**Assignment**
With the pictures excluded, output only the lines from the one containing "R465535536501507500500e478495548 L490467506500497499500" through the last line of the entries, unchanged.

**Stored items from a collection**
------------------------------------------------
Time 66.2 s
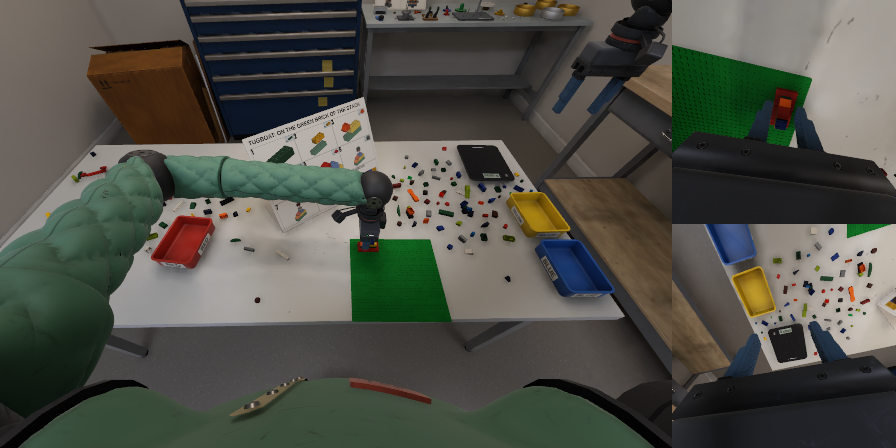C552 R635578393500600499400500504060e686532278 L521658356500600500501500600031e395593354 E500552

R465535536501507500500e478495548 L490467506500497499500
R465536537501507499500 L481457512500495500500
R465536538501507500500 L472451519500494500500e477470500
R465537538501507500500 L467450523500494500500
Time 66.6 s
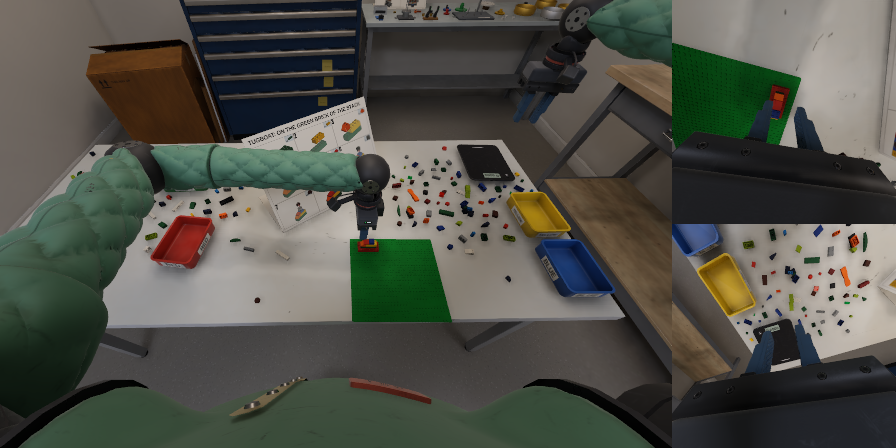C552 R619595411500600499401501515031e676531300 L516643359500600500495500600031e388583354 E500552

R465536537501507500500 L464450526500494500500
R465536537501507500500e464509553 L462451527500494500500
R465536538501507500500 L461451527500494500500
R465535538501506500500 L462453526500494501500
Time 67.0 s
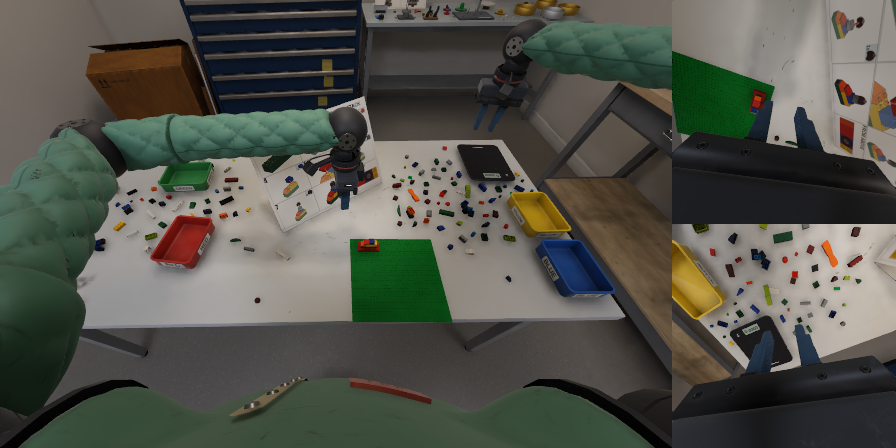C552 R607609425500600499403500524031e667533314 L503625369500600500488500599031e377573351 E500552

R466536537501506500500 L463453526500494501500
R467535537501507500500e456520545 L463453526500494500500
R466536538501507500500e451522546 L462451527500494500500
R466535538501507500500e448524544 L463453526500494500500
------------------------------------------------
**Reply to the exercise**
R465535536501507500500e478495548 L490467506500497499500
R465536537501507499500 L481457512500495500500
R465536538501507500500 L472451519500494500500e477470500
R465537538501507500500 L467450523500494500500
Time 66.6 s
C552 R619595411500600499401501515031e676531300 L516643359500600500495500600031e388583354 E500552

R465536537501507500500 L464450526500494500500
R465536537501507500500e464509553 L462451527500494500500
R465536538501507500500 L461451527500494500500
R465535538501506500500 L462453526500494501500
Time 67.0 s
C552 R607609425500600499403500524031e667533314 L503625369500600500488500599031e377573351 E500552

R466536537501506500500 L463453526500494501500
R467535537501507500500e456520545 L463453526500494500500
R466536538501507500500e451522546 L462451527500494500500
R466535538501507500500e448524544 L463453526500494500500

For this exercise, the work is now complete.